In all public sector employment has risen 2 per cent during the last two years, compared to an anaemic 0.16 per cent increase in the private sector.
The ONS said the growth in public sector employment could be even higher as some private sector workers, such as agency nurses, are classed as private even though they are paid by the NHS.
The Conservatives said there was little evidence of an improvement in services despite the creation of 354,000 public-sector jobs since 1998. Michael Howard, the shadow Chancellor, said: "Labour is taxing and spending and failing. Hospital waiting lists are still over a million, violent crime is rising and school truancy rates are up."

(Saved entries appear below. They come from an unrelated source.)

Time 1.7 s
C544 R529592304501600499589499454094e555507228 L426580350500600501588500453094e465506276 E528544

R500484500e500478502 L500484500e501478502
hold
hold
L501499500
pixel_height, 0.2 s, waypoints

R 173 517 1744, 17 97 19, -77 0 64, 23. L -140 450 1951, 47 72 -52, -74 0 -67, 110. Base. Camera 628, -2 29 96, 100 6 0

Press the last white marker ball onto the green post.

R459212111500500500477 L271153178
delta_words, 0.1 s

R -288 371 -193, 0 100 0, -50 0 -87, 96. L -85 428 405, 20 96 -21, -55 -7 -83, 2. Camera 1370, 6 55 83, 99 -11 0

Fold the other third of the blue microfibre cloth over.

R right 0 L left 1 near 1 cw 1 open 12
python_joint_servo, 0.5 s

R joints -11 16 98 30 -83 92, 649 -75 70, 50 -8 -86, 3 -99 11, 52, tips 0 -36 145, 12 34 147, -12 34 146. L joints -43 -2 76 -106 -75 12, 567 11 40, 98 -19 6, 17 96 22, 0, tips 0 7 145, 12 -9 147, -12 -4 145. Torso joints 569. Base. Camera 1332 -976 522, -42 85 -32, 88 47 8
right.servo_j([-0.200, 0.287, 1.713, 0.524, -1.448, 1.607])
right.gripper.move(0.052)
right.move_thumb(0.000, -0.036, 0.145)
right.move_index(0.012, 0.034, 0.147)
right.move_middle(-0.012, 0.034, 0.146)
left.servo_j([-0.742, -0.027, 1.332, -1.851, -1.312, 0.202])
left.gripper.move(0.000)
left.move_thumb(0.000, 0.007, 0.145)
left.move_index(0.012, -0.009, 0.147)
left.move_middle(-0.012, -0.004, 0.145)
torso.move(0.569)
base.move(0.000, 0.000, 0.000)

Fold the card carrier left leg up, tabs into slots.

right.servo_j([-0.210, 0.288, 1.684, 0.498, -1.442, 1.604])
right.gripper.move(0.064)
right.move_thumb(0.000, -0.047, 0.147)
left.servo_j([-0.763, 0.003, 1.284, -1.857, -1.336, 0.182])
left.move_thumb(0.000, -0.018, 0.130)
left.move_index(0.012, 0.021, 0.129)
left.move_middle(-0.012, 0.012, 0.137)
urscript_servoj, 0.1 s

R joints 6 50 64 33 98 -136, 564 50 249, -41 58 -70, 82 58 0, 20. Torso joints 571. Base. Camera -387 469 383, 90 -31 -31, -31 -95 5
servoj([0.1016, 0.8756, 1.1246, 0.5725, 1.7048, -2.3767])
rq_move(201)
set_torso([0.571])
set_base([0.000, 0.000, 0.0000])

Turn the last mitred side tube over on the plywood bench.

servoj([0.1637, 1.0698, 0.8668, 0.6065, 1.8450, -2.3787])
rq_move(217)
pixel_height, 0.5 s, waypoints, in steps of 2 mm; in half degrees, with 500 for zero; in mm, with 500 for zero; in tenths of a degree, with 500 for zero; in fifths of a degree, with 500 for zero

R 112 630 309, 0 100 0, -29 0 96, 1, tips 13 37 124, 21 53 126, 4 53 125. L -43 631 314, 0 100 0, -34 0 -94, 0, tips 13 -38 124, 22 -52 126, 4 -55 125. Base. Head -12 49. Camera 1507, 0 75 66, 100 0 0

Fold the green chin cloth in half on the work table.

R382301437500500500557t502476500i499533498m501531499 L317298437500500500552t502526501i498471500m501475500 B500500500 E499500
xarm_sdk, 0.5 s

He highlighted research by the European Central Bank that found wide variations in the value for money taxpayers get from public services in different countries. The bank said the UK's public sector was as much as 20 per cent more inefficient than those in the US, Japan and Australia - although better than the European average.
"Gordon Brown [the Chancellor] is misspending billions of pounds of taxpayers' money," Mr Howard said. Economists in the City said the reports added to fears the Government was too reliant on its spending plans to keep the economy afloat.
Michael Saunders, an economist at Citigroup, said unemployment would be almost 200,000 higher without the increase in public sector jobs. "The real question is how sustainable it is given the fiscal position," he said.
Several organisations have warned the Chancellor will be forced to find billions of extra pounds because of a shortfall in tax revenue. Mr Saunders said the growth in job creation would come to a halt if the public finance deficit started to run out of control. "We cannot view the public sector as being a sustainable source of jobs growth," he said.
However, the Government has pointed out that Britain's unemployment rate at 5.0 per cent is the lowest of the Group of Seven rich nations. It also says a huge growth in part-time employment, which hit an all-time high in June, shows that Britain's economy is more flexible than it was in the past.